The residual resistance factor FRR (units) for an oil-saturated low-permeability model with residual water saturation is determined by the ratio of the oil permeability before injection to the oil permeability after injection of the test composition.
After oil filtration in the reverse direction, the residual resistance factor F
RR was 1.49 units (
Figure 11).
The dynamics of pressure drop during the process of sequential injection of the composition and formation oil in the opposite direction after holding into a bulk oil-saturated model with residual water are shown in
Figure 11. The obtained value of the residual resistance factor for the oil-saturated low-permeability model is much lower than the value obtained for the water-saturated high-permeability model. The ratio of the obtained values of the residual resistance factor equal to 0.08 (significantly less than 1) can characterize the surfactant–polymer composition as a selective material for water shut-off in production wells.
3. Conclusions
The work describes the stages of development and laboratory research of a surfactant–polymer composition for selective water shut-off in production wells at sites with high salinity of formation waters. The structure of the macromolecule and the chemical properties of HPAN allow the polymer to be used as a gel-forming and sediment-forming reagent. Traditional HPAN-based technologies involve alternating injection of a polymer solution and formation water (or calcium chloride solutions), separated by buffer fluids. The developed composition is an invert emulsion, which makes it possible to carry out treatment at a distance from the well and solve the problem of possible premature gel sedimentation directly in the wellbore (which is especially important in complex objects, including horizontal wells).
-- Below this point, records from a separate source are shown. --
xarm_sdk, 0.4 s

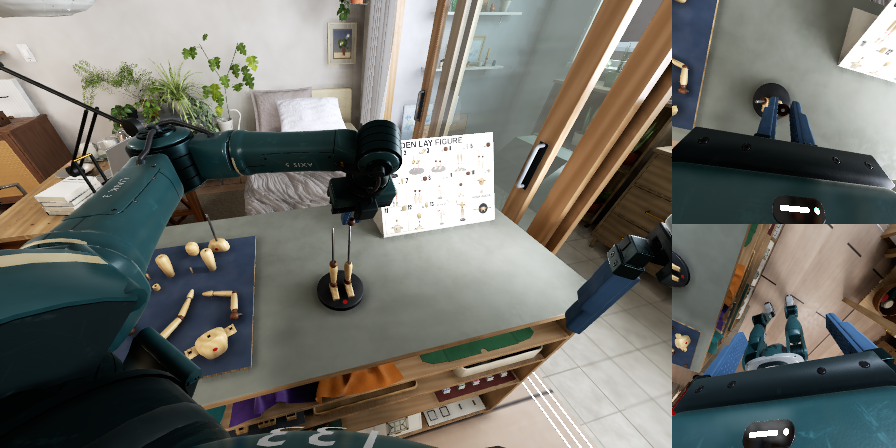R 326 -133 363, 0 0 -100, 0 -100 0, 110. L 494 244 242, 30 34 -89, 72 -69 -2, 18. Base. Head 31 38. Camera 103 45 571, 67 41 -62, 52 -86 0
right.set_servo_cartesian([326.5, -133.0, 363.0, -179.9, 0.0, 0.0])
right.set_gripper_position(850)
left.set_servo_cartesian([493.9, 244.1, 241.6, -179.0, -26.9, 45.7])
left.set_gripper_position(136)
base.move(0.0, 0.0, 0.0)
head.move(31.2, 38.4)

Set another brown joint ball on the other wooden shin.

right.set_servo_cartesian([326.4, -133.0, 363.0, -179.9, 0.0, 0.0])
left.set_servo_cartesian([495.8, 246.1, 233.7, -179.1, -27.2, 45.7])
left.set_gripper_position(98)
As part of laboratory studies, the optimal polymer concentrations (4 wt% or more) and the amount of crosslinking agent (with a polymer:crosslinking agent ratio of 5:1 (calculated on dry polymer powder)) were selected; it is possible to obtain the most durable gel structure. To ensure the stability of the developed composition, the concentration of the emulsifier and the optimal ratio of the dispersed phase and the dispersion medium were selected. To prepare a stable invert emulsion, the optimal concentration of the surfactant emulsifier was selected; this concentration was 15–20% of the entire hydrocarbon phase of the system.
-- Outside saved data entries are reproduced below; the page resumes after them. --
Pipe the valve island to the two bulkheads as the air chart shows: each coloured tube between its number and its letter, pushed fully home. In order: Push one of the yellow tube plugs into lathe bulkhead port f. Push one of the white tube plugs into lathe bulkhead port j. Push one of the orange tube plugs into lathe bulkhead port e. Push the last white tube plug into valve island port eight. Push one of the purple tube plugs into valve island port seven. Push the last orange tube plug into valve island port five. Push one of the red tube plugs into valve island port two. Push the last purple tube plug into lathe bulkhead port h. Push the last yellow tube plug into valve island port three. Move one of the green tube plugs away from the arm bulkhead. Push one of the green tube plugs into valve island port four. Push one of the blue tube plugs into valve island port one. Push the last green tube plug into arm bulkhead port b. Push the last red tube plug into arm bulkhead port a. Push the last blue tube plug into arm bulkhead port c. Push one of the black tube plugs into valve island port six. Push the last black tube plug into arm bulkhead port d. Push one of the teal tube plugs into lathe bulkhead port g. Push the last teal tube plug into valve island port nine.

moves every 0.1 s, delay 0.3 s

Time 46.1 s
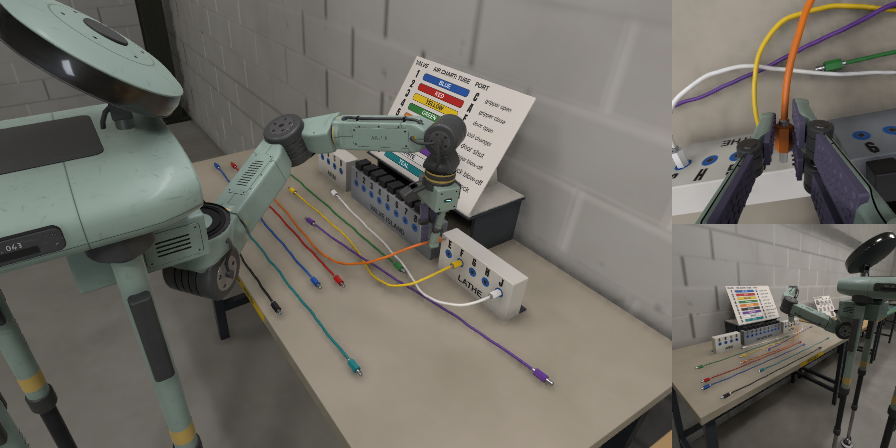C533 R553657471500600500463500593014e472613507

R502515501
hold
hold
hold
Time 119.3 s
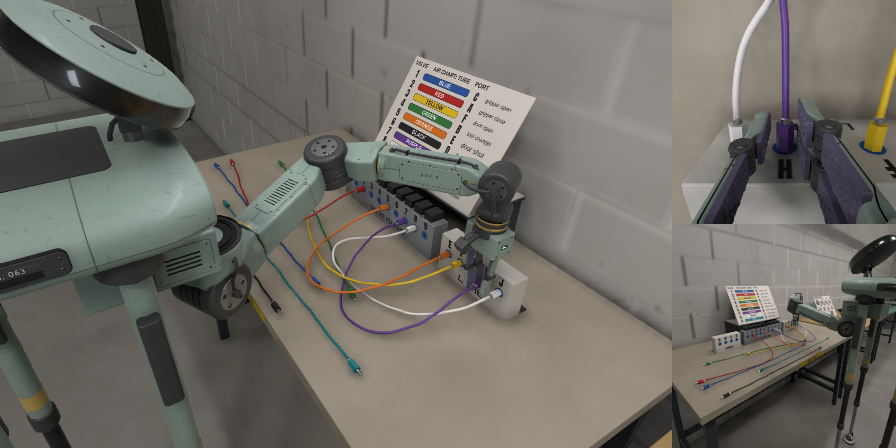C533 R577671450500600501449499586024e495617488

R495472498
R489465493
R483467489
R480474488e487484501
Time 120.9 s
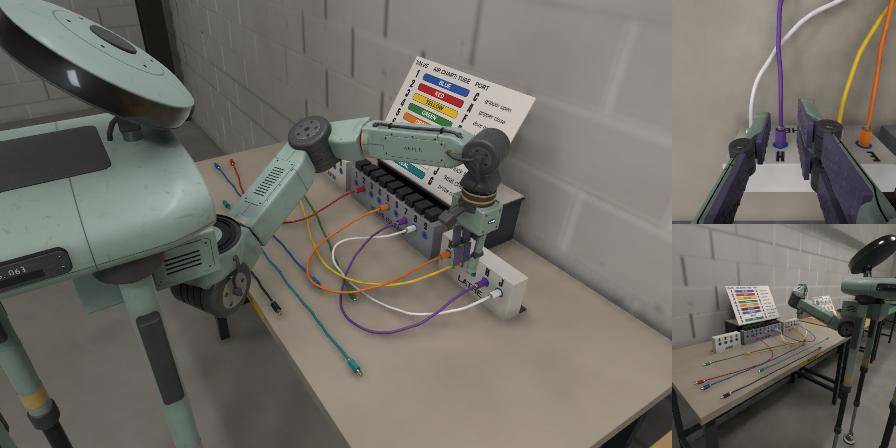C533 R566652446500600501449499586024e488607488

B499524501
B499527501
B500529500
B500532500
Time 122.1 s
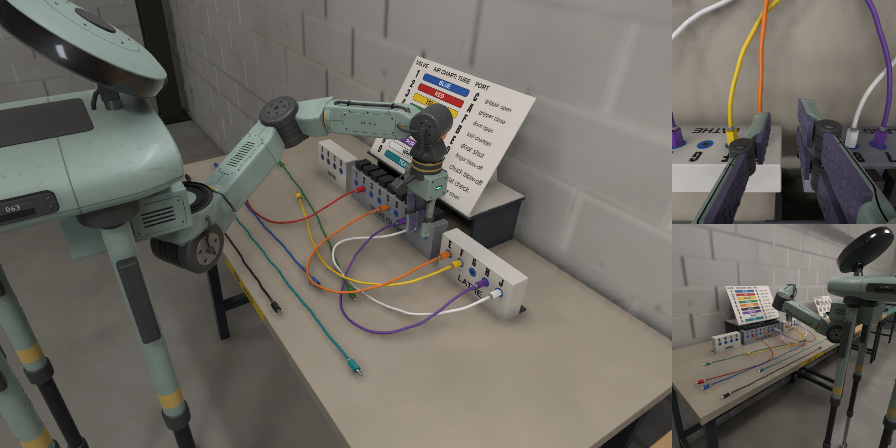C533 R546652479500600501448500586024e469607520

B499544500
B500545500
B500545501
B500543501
Laboratory tests of the developed surfactant–polymer composition demonstrate the absence of interaction of the composition with displacement fluids, as well as with mineralized formation water (before filtration of the composition in a porous medium).
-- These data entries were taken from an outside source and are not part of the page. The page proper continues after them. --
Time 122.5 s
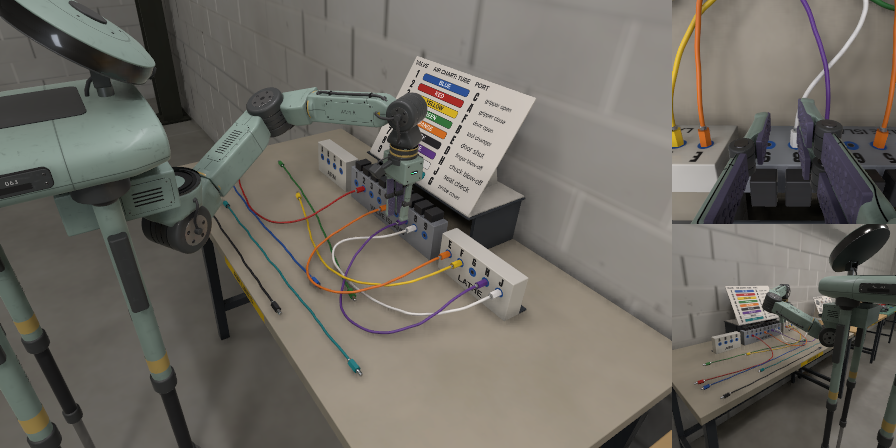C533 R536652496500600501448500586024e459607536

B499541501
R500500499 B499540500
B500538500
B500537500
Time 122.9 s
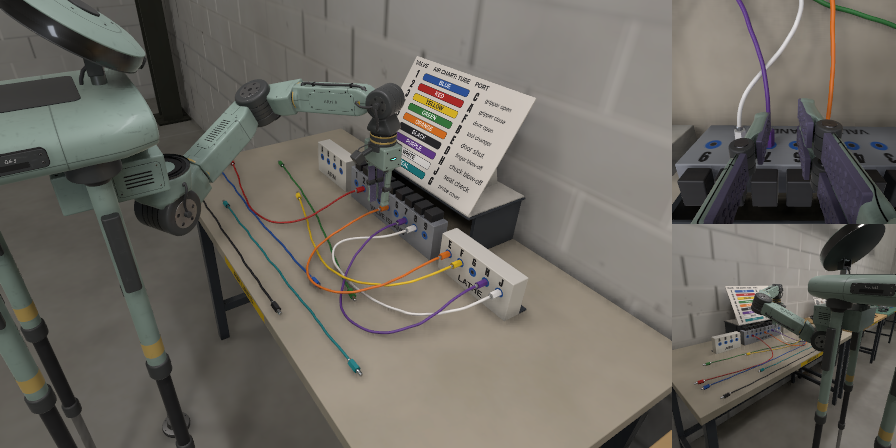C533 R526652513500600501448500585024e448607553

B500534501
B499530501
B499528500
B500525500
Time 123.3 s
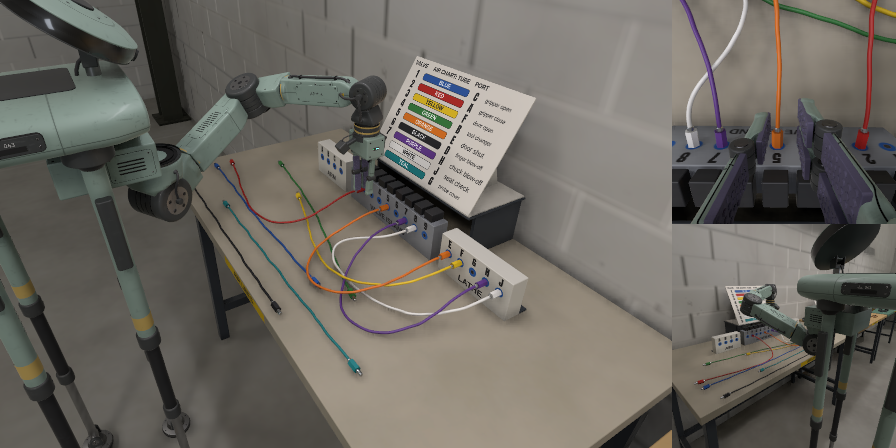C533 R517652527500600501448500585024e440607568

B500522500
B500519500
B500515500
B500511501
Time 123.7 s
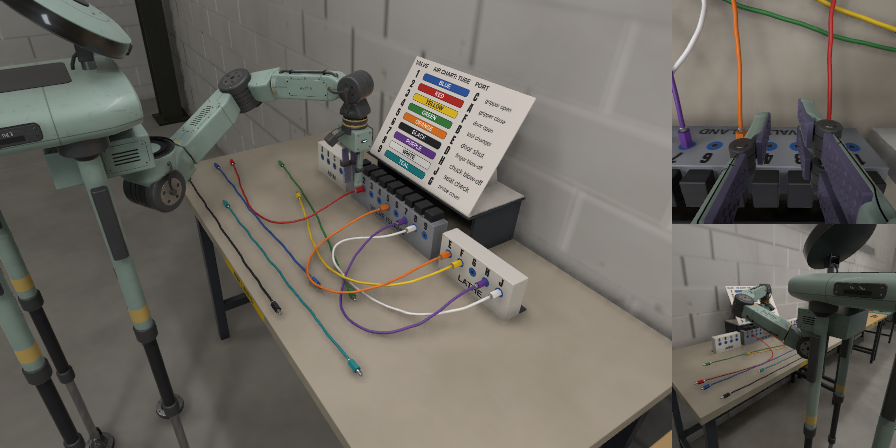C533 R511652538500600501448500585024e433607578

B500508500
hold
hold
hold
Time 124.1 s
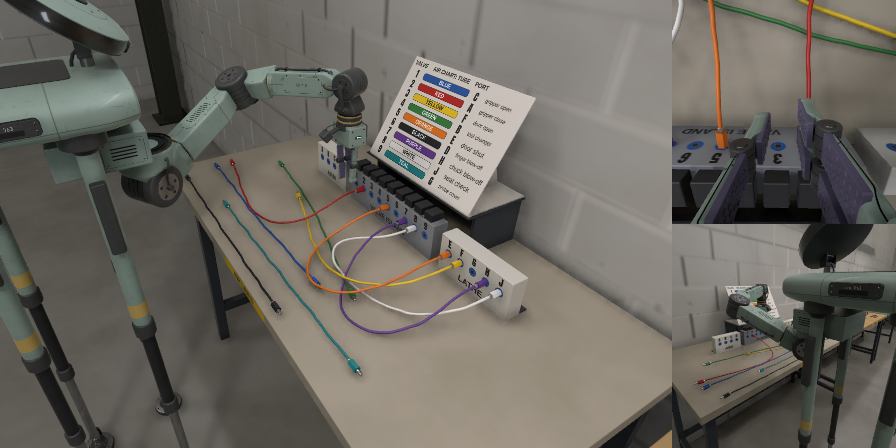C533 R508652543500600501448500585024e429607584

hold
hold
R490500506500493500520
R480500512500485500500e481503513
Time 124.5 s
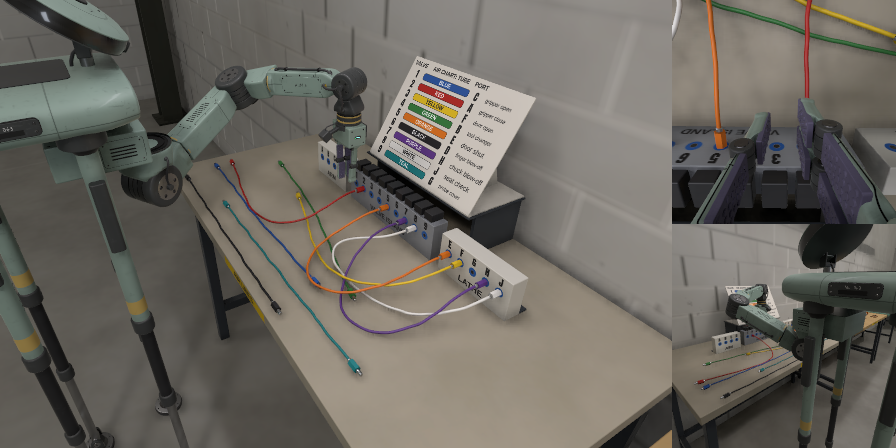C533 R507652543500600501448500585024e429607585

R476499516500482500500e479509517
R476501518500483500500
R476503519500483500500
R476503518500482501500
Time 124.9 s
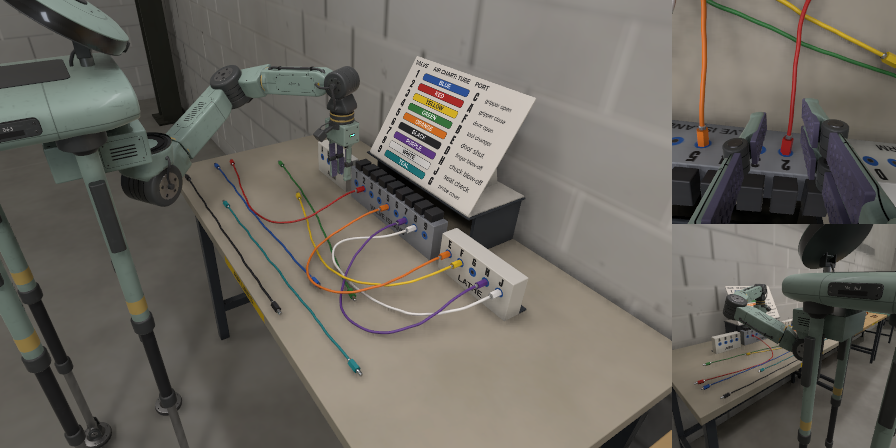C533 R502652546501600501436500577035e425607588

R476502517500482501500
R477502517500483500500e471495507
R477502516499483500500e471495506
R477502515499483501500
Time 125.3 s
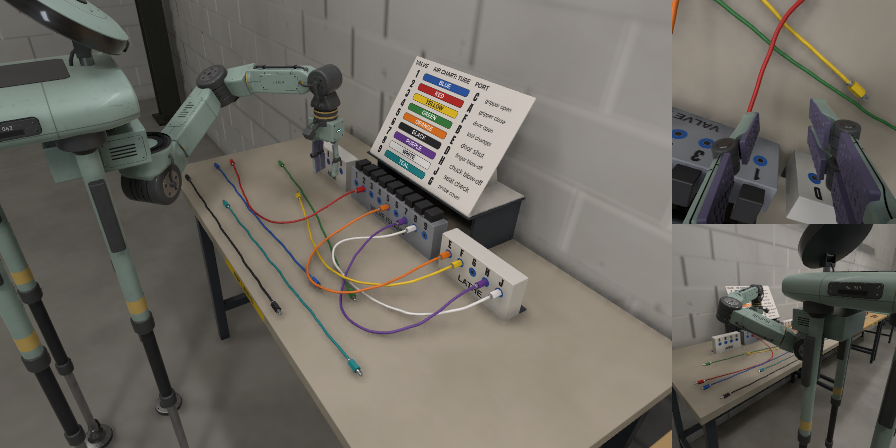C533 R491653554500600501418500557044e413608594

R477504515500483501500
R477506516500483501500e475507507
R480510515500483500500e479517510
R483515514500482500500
It has been experimentally proven that the composition has not only physical, but also chemical selectivity, forming a gel sediment only in water-saturated, highly permeable zones. The obtained value of the residual resistance factor for the oil-saturated low-permeability model was 1.49 units, and the value of the residual resistance factor for the water-saturated high-permeability model was 18.04 units. The ratio of the values of the residual resistance factor obtained from the results of filtration tests on a water-saturated high-permeability model and an oil-saturated low-permeability model was 0.08. When the developed composition comes into contact with oil, the process of sedimentation and gelation does not occur.
The developed composition allows us to solve the problem of premature gelation. In addition, the composition can form a blocking screen in highly permeable water-saturated zones. The development may be useful for fields with difficult conditions (high salinity of formation waters, boreholes with a horizontal end, elevated formation temperatures up to 80 °C).